Chevron deference is a doctrine of administrative law, derived from the U.S. Supreme Court's decision in Chevron U.S.A. Inc. v. Natural Resources Defense Council, Inc., 467 U.S. 837 (1984). Chevron is best known for the principle that, when a statute is ambiguous and falls within the subject-matter jurisdiction of a federal agency, the agency's official interpretation of the statute, if reasonable, is the last word on the subject.
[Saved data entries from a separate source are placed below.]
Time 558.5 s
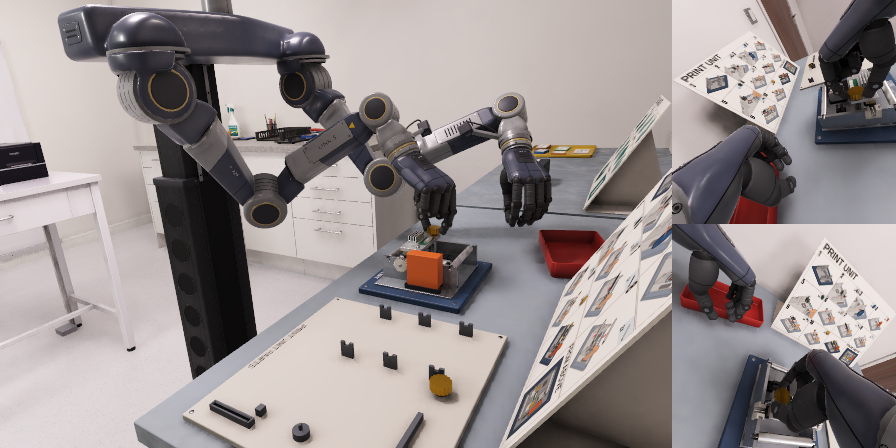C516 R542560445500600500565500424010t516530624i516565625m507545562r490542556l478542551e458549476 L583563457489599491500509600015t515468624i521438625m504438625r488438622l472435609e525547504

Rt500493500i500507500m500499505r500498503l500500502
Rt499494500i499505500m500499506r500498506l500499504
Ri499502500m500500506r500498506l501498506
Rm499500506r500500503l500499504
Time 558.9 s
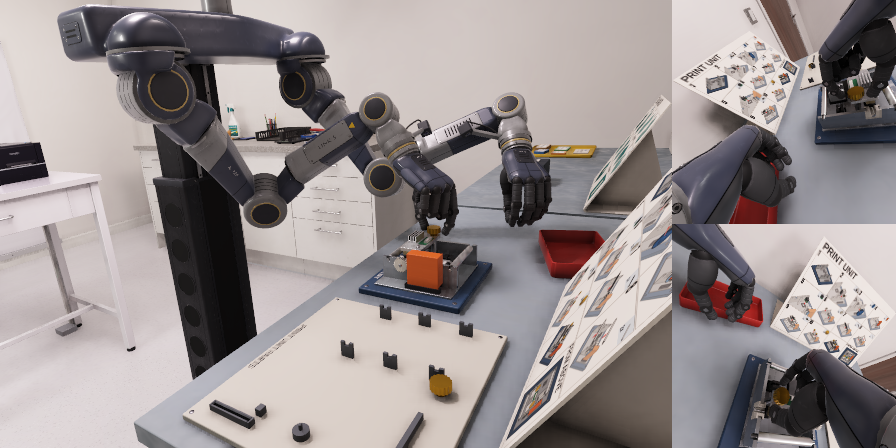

This practise of allowing the agency to say what the law is is known as "Chevron deference."

While Chevron deference has certain practical advantages, such as shifting the primary responsibility for construing the statutes for which an agency is responsible from overworked, underequipped federal judges to overworked, underequipped federal administrative law judges ("ALJs"), it also creates certain problems. The entire reason that agency interpretations receive any deference is because specialised agencies are presumed to have greater subject-matter expertise than generalist judges. However, often agency behaviour goes far to rebut this presumption. One particularly good example of an agency's rebuttal of the presumption of expertise is the INS. As the legendary Judge Richard Posner of the U.S. Court of Appeals for the Seventh Circuit has noted:

The proceedings of the Immigration and Naturalization Service are notorious for delay, and the opinions rendered by its judicial officers, including the members of the Board of Immigration Appeals, often flunk minimum standards of adjudicative rationality. The lodgment of this troubled Service in the Department of Justice of a nation that was built by immigrants and continues to be enriched by a flow of immigration is an irony that should not escape notice. We imagine that Congress is more to blame than the Department or even the INS itself. The agency is absurdly understaffed. In 1994, when it decided the Salamedas' appeal from the decision by the immigration judge to deport them, the Board of Immigration Appeals had an effective membership of only four--to handle the more than 14,000 appeals lodged with the Board that year.

Salameda v. INS, 70 F.3d 447, 449 (7th Cir. 1995) Thus, frequently Chevron deference is a matter of letting the inmates run the asylum.